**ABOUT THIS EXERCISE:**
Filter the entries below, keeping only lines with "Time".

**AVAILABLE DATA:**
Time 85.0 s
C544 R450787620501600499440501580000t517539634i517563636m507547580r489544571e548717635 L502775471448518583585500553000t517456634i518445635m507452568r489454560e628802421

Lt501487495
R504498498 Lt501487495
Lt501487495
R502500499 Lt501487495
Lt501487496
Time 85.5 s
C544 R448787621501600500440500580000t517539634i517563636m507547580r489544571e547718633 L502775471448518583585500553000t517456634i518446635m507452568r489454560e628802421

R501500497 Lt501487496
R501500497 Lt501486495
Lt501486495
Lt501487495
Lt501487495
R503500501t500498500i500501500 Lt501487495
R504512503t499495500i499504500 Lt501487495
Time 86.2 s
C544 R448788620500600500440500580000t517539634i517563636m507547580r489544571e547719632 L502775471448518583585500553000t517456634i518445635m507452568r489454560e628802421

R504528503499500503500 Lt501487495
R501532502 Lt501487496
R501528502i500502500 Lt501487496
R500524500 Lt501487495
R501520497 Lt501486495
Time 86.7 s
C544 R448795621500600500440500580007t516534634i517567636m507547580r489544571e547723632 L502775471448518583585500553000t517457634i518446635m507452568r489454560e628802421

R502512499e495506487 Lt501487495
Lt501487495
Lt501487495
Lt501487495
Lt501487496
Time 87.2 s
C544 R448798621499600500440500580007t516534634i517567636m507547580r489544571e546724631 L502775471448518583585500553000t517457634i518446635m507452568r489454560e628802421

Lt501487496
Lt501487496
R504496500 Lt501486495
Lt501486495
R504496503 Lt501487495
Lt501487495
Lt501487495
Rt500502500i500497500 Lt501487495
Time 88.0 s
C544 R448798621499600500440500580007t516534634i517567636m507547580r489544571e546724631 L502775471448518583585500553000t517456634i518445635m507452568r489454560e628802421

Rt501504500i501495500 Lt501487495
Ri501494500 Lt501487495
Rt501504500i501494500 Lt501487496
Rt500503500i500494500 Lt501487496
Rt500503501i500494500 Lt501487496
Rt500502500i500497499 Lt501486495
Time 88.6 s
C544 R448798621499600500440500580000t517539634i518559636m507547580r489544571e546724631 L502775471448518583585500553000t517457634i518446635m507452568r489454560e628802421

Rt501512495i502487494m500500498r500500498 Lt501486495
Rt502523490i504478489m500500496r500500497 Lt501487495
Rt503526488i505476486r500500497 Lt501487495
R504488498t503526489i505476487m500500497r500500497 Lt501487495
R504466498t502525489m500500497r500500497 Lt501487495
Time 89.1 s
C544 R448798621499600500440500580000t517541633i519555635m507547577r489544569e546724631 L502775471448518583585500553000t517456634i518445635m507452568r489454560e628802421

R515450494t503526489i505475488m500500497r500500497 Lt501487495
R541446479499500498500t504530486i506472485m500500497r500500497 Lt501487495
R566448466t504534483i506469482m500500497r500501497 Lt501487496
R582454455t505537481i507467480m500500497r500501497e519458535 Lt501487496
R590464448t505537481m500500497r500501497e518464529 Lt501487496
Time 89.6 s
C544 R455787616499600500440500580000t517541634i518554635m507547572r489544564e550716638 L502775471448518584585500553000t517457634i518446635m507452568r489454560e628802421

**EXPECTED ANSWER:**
Time 85.0 s
Time 85.5 s
Time 86.2 s
Time 86.7 s
Time 87.2 s
Time 88.0 s
Time 88.6 s
Time 89.1 s
Time 89.6 s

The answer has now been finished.